Thermomorphogenesis

Temperature is a major factor governing distribution and seasonal behaviour of plants. Being sessile, plants are highly responsive to small differences in temperature and adjust their growth and development accordingly. The suite of morphological and architectural changes induced by high ambient temperatures is collectively called thermomorphogenesis (Quint et al., 2016, Nature Plants). Understanding the molecular genetic circuitries underlying thermomorphogenesis is particularly relevant in the context of climate change as this knowledge will be key to breed for thermo-tolerant crop varieties in a rational fashion. Until quite recently the fundamental mechanisms of temperature perception and signalling remained unknown. Our understanding of temperature signalling is now progressing mainly by exploiting the model plant Arabidopsis thaliana. The transcription factor PHYTOCHROME INTERACTING FACTOR 4 (PIF4) has emerged as a key player and controls phytohormone levels and their activity. To control thermomorphogenesis, multiple regulatory circuits are in place to modulate PIF4 levels, activity, and its downstream mechanisms. Thermomorphogenesis is integrally governed by various light signalling pathways, the circadian clock, epigenetic mechanisms and chromatin-level regulation. Our lab is primarily interested in the regulation of the PIF4-dependent branch of the pathway and recently contributed to understanding of temperature-dependent regulation of PIF4 itself (Delker et al., 2014, Cell Reports; Raschke/Ibanez et al., 2015, BMC Plant Biology). As we are beginning to understand the fundamentals of thermomorphogenesis signaling, we are currently testing the validity of the gained knowledge also in crop systems. In the future, this translational research will become more and more important.

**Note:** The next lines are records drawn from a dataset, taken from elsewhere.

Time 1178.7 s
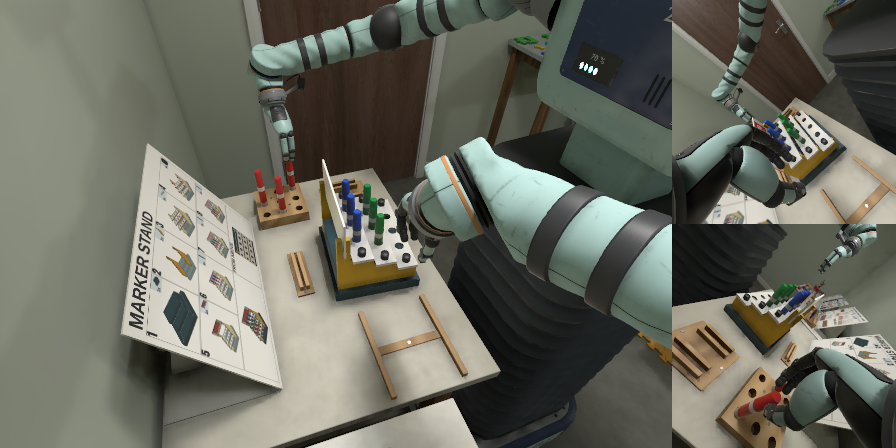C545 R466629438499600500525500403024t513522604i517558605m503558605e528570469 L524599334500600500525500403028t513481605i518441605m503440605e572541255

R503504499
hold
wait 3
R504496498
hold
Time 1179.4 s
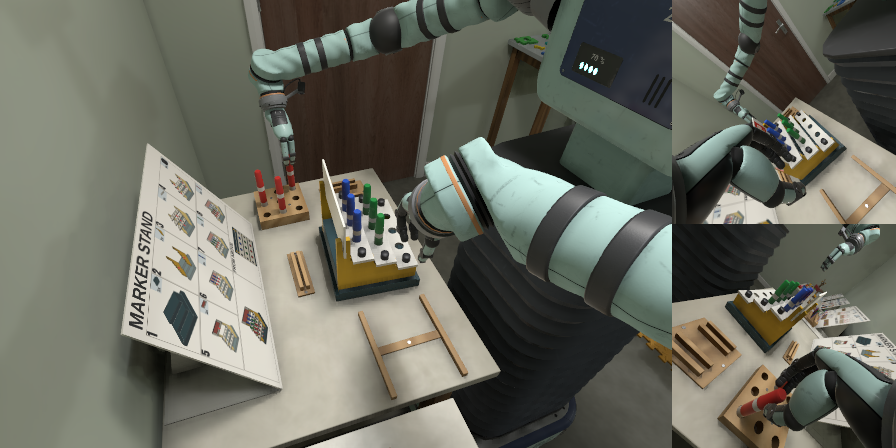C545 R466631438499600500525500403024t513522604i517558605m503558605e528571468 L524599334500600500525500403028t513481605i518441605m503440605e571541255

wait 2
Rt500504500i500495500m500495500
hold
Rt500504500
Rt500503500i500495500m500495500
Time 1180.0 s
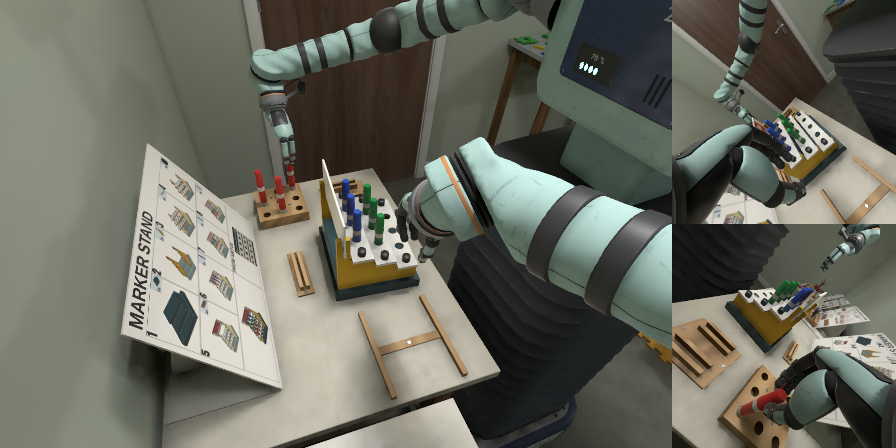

The developmental hourglass

Embryogenesis coordinates the transformation of a single fertilized egg cell into a differentiated, complex organism. Based on von Baer’s third law of embryology (1828), it has been observed that embryos of animal species from the same phylum share a developmental stage with apparent morphological similarities. Animal embryos from the same phylum often appear morphologically different in early embryogenesis, converge to a similar form during mid embryogenesis, and diverge again in late embryogenesis. This morphological pattern is known as the developmental hourglass pattern (Duboule, 1994; Raff, 1996), and the stage or period of maximum morphological conservation in mid embryogenesis is called phylotypic stage (Sander, 1983) or phylotypic period (Richardson, 1995).

Recently, several groups succeeded in providing a possible explanation for the morphological hourglass pattern in animals by observing an hourglass pattern also at the transcriptome level. Distance-based comparisons of transcriptomes of related species (Kalinka et al., 2010; Irie and Kuratani, 2011; Levin et al., 2012) or transcriptome indices based on the combination of evolutionary with transcriptomic information (= phylotranscriptomics) of a single species (Domazet-Lošo and Tautz, 2010) revealed the existence of a phylotranscriptomic hourglass pattern in different animal lineages. Although embryogenesis plays a similarly essential role in plant development, the whole concept had apparently never been addressed in plants. We were therefore interested to investigate the developmental hourglass model in the plant kingdom. In collaboration with Ivo Grosse‘s bioinformatics group at the MLU Halle we performed phylotranscriptomic analyses of Arabidopsis thaliana embryogenesis and, to our surprise, observed a ‘perfect’ hourglass shaped phylotranscriptomic pattern (Quint et al., Nature, 2012; Drost et al., 2015, Mol Biol Evol). We are currently investigating the hourglass phenomenon in post-embryonic developmental processes and believe that our findings in the plant lineage will enable us to better understand this historic enigma in both animal and plant kingdoms.